Database System - The Theory of Relational Database (1)
Possible problems in bad designs
-
Data redundancy: 冗余数据。
-
Update anomaly: 更新时会涉及很多数据的更新,以防止数据不一致。
-
Insertion anomaly: TODO 插入时无法插入(?)
-
Deletion anomaly: 删去时,将某些有用数据删去。
A good design usually doesn’t have above problems, but there are exceptions:
- When performance is critical and data repeatness are less taken into account.
Data dependency
- 数据库模式设计的关键。
Types of data dependency
-
Functional dependency (FD, 函数依赖): Given a function $y = f(x)$, we say that $y$ is functional dependent on $x$. Noted as $X \to Y$
-
Multivalued dependency (MVD, 多值依赖): Given a relation $R(A, B, C)$, if it satisfies $A \to B$ and $A \to C$ , we say this is a MVD.
-
Transitive dependency: If $A \to B$ and $B \to C$, then $A \to C$ is a transitive denpendency.
Functional dependency
Definition, see Functional Dependency.
Determining functional dependency
Functional dependency is dependent on semantics of data.
Trivial and non-trivial functional dependency
平凡/非平凡函数依赖
Given that $X \to Y$,
If $Y \subseteq X$,
then we say $X \to Y$ is a trivial functional dependency.
Otherwise, it is non-trivial.
Full and partial functional dependency
完全/部分函数依赖
若任意 $X$ 的真子集 $X’$ 都不存在 $X’ \to Y$, 则 $X \to Y$ 是完全函数依赖, 否则是部分函数依赖。
- 完全函数依赖记作:$X \xrightarrow{F} Y$
- 部分函数依赖记作:$X \xrightarrow{P} Y$
若 $X$ 为单属性,则一定为完全函数依赖,此时记为 $X \to Y$。
Closure
闭包
Closure $F^+$ of set $F$ contains all the relations that can be inferred by FD.
Canonical cover
规范覆盖, 最小覆盖
A canonical cover $F_c$ for $F$ is a set of dependencies such that
- it contains no extraneous functional dependency.
- every lhs is unique.
Computing the canonical cover
Here is an algorithm to compute canonical cover: (Teached by my teacher in school)
- $F_c := F$
- Decompose each dependency $\alpha \to \beta$ in $F_c$ into $\alpha \to \beta_1, \alpha \to \beta_2, \dots, \alpha \to \beta_n$.
- For each dependency, test if it’s extraneous.

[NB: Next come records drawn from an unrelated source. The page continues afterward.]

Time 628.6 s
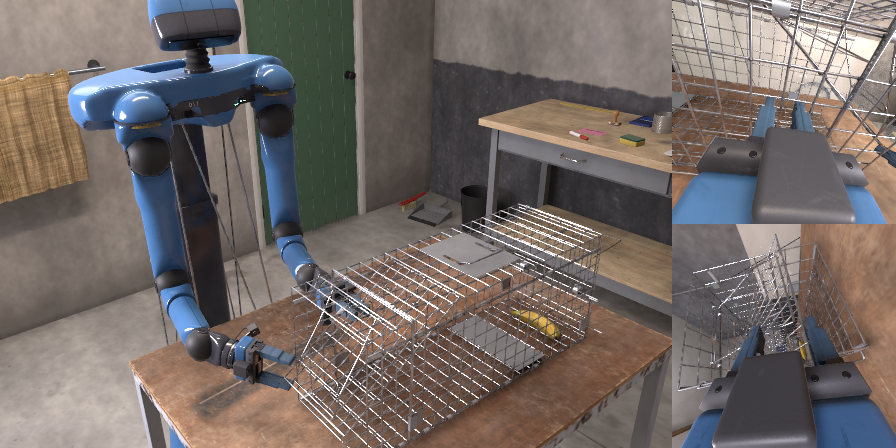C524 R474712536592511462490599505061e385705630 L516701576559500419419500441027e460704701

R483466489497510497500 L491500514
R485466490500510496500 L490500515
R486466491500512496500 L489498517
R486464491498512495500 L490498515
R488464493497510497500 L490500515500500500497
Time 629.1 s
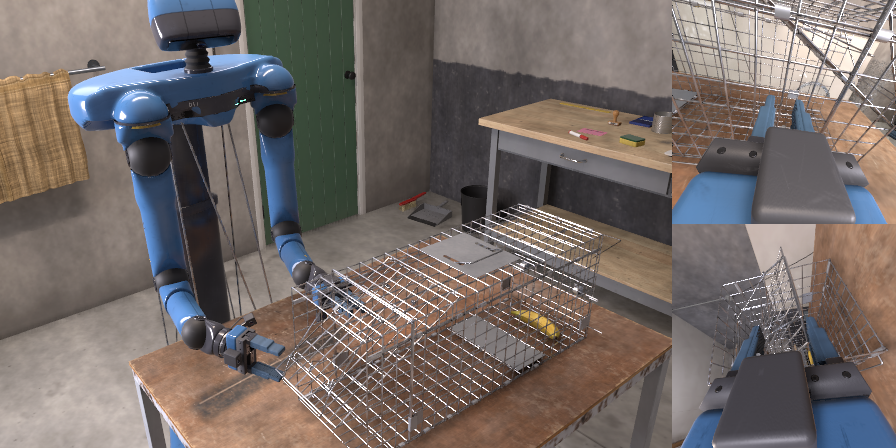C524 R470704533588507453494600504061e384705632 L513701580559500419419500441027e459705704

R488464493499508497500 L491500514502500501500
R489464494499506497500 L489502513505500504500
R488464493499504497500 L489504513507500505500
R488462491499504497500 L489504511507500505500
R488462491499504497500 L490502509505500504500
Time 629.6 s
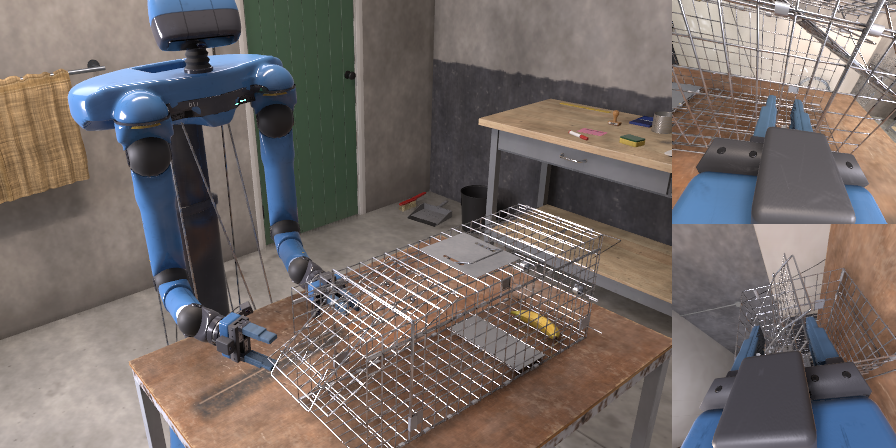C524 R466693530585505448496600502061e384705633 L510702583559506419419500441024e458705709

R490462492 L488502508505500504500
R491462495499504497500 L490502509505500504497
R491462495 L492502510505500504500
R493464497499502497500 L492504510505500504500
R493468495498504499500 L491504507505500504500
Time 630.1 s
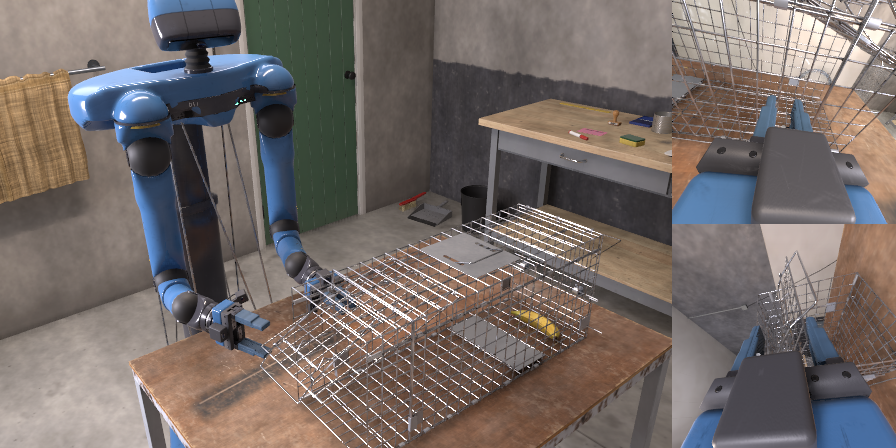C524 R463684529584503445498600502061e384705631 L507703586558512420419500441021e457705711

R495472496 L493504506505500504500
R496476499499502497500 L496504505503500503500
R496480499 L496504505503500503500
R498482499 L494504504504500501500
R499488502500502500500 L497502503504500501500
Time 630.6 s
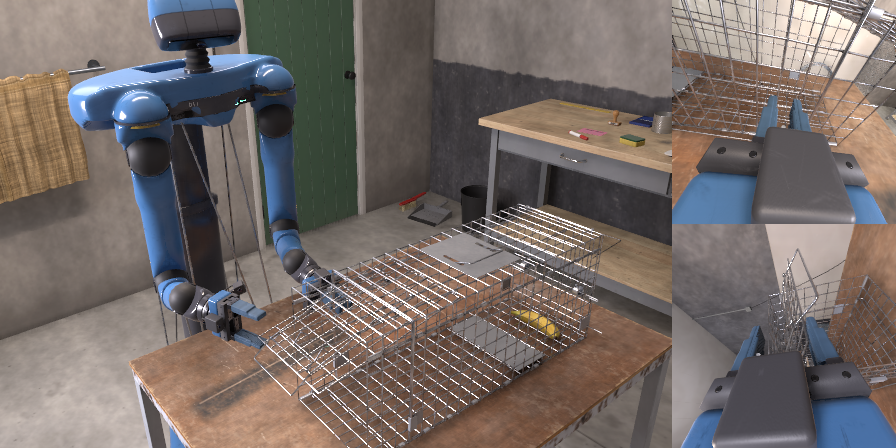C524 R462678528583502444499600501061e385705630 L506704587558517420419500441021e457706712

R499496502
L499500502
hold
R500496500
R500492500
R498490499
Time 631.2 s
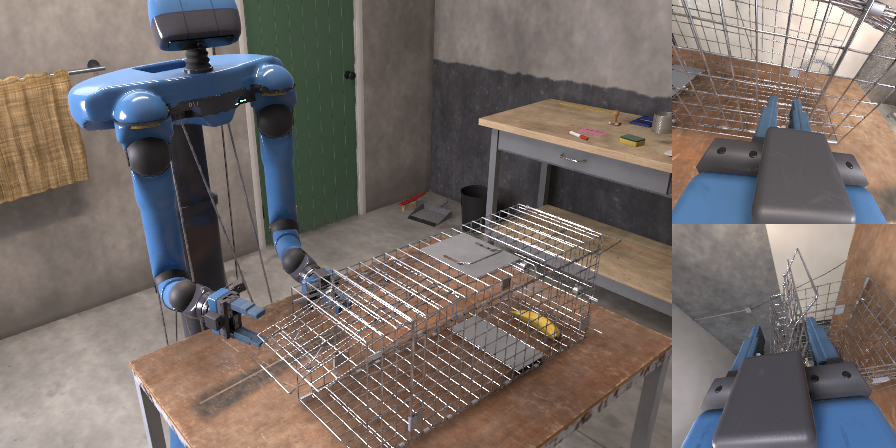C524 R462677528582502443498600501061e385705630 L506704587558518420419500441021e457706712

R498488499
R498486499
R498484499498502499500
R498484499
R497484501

If it is, then remove it from $F_c$.
- For each dependency $\alpha \to \beta$, if $F_c$ contains any $\alpha_i \to \alpha_j$, remove $\alpha_j$ from $\alpha$.
- Merge all functional dependencies that have the same left-hand side.

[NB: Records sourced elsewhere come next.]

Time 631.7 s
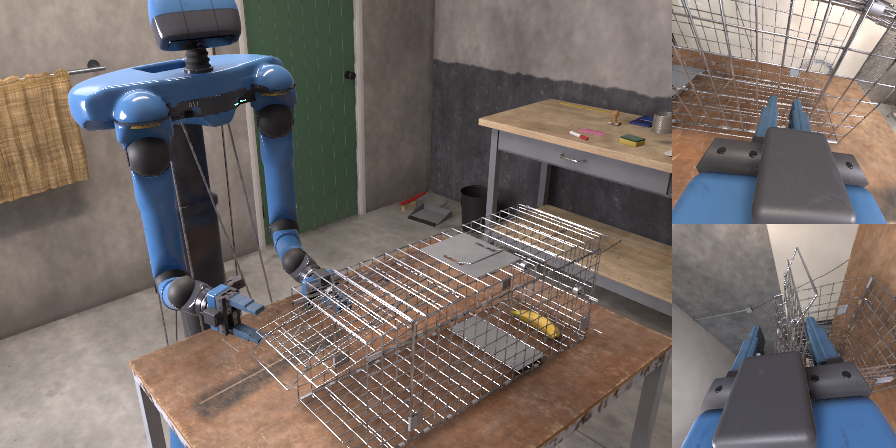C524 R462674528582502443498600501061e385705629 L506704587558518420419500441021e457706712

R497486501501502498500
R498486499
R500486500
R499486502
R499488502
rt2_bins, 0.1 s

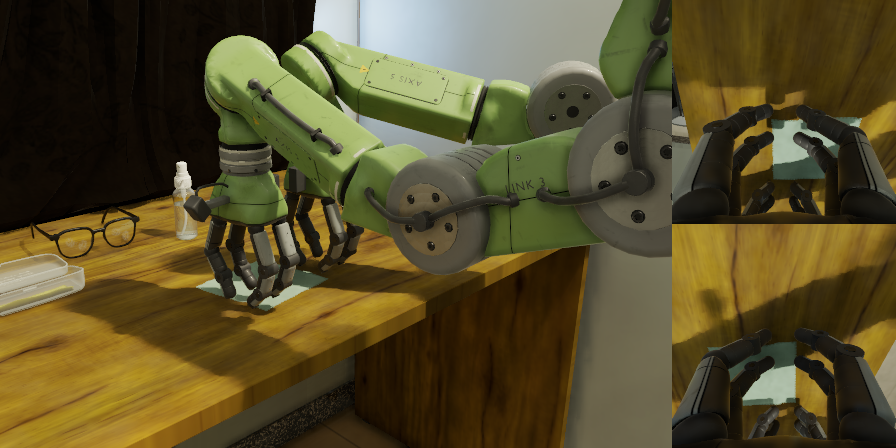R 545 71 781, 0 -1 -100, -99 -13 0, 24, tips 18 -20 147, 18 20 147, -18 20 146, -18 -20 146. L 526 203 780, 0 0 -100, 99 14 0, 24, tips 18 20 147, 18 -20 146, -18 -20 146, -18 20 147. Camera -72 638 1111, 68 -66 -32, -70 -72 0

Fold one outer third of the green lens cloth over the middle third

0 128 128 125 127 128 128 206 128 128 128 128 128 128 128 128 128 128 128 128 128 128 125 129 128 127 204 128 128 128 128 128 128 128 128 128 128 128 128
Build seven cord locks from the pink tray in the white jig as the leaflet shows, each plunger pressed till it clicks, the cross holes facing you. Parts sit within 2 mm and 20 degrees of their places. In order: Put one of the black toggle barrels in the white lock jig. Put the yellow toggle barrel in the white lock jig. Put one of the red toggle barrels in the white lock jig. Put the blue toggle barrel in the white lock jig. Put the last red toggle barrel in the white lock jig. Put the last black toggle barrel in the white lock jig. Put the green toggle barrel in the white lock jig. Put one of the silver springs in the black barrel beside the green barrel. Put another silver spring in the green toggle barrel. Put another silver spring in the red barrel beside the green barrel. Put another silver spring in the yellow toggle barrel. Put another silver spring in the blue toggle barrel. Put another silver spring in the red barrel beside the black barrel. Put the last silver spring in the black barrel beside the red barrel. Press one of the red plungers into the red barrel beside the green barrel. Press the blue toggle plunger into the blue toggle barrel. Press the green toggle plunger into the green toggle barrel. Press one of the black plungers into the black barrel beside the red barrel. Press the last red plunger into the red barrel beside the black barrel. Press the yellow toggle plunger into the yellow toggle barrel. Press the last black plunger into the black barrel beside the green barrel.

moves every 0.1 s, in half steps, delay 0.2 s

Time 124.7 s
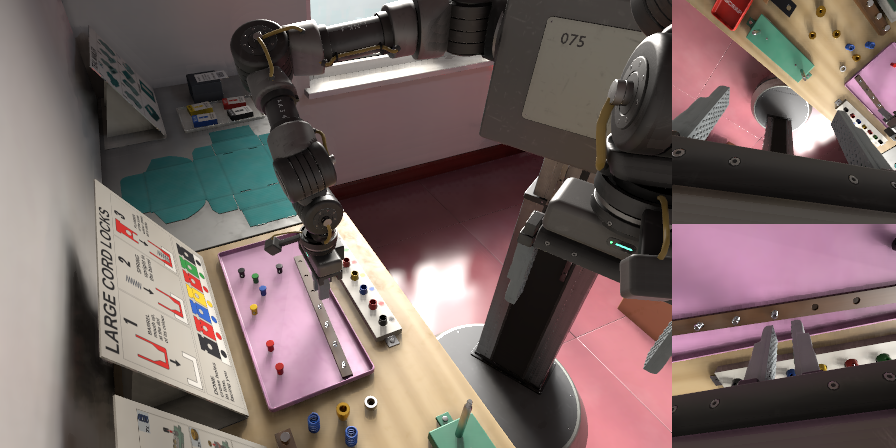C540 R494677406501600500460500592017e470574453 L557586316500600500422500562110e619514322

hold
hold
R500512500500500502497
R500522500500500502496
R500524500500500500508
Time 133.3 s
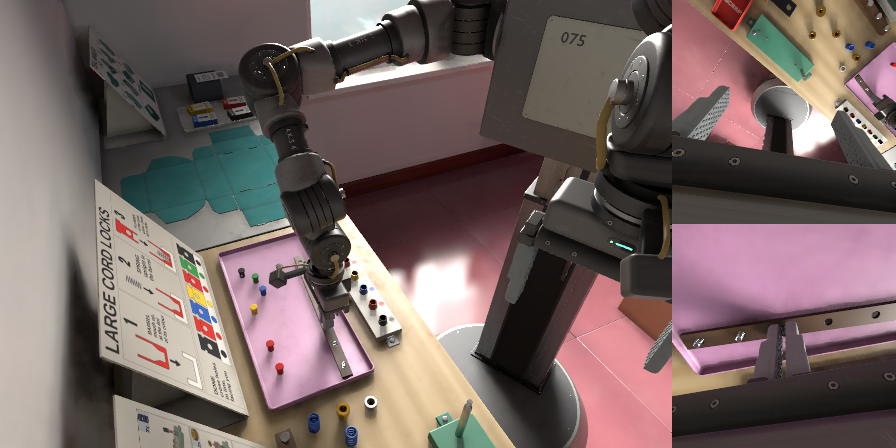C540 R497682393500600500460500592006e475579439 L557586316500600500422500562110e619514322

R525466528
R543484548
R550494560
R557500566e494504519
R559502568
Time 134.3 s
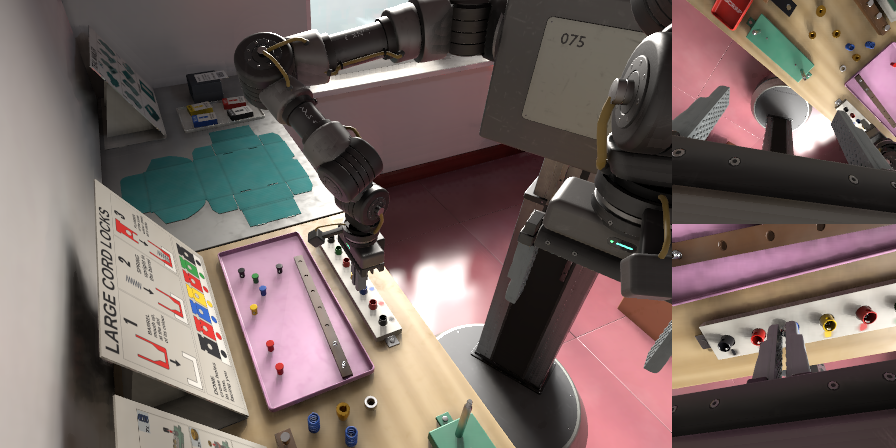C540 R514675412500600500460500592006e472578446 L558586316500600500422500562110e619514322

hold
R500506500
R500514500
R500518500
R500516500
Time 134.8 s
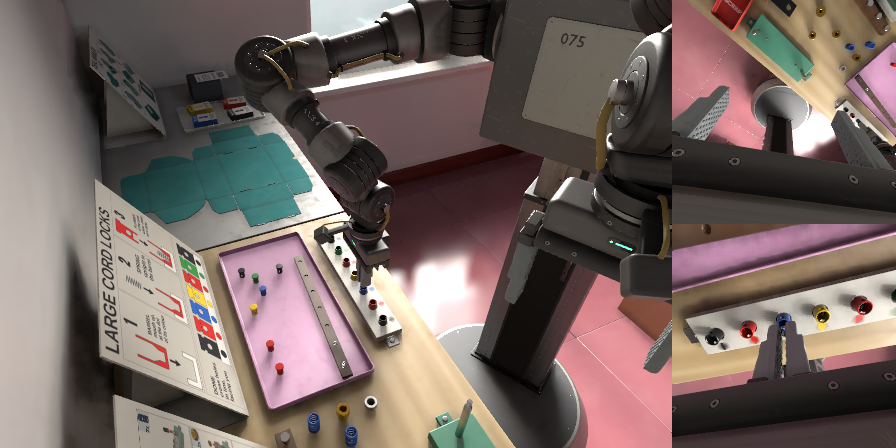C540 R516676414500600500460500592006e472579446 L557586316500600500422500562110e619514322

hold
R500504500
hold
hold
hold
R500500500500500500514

Testing for extraneous dependency
To test a dependency denoted as $\alpha \to \beta$, if $F’ = F - {\alpha \to \beta}$ is equivalent to $F$, then it’s extraneous. Otherwise, it’s not extraneous.

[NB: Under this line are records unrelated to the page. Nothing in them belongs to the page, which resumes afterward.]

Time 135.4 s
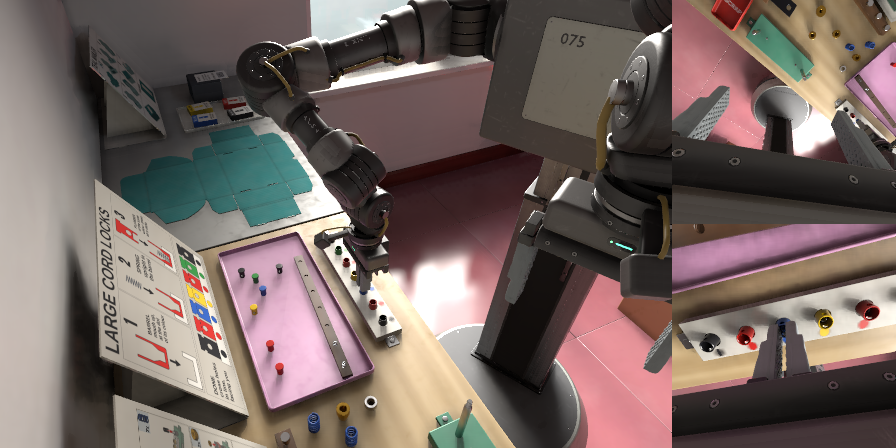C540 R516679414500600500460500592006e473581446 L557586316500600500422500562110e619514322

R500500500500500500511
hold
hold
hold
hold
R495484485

Computing the candidate key
- Initialize candidate key set $C$.
- Find all attributes that doesn’t appear in right-hand side, put them into $C$.
瞪眼法!
Decomposition
$R$ decomposed into $R_1, R_2, \dots, R_n$ can be denoted as $\rho(R_1, R_2, \dots, R_n)$.
Lossless decomposition
Given $R = \rho(R_1, R_2, \dots, R_n)$, if $R_1 \Join R_2 \Join \dots \Join R_n = R$, then it’s a lossless decomposition.
Dependency preservation
Given $R = \rho(R_1, R_2, \dots, R_n)$, if all $\alpha \to \beta$ co-exist in some $R_i$, then that decomposition has dependency preservation.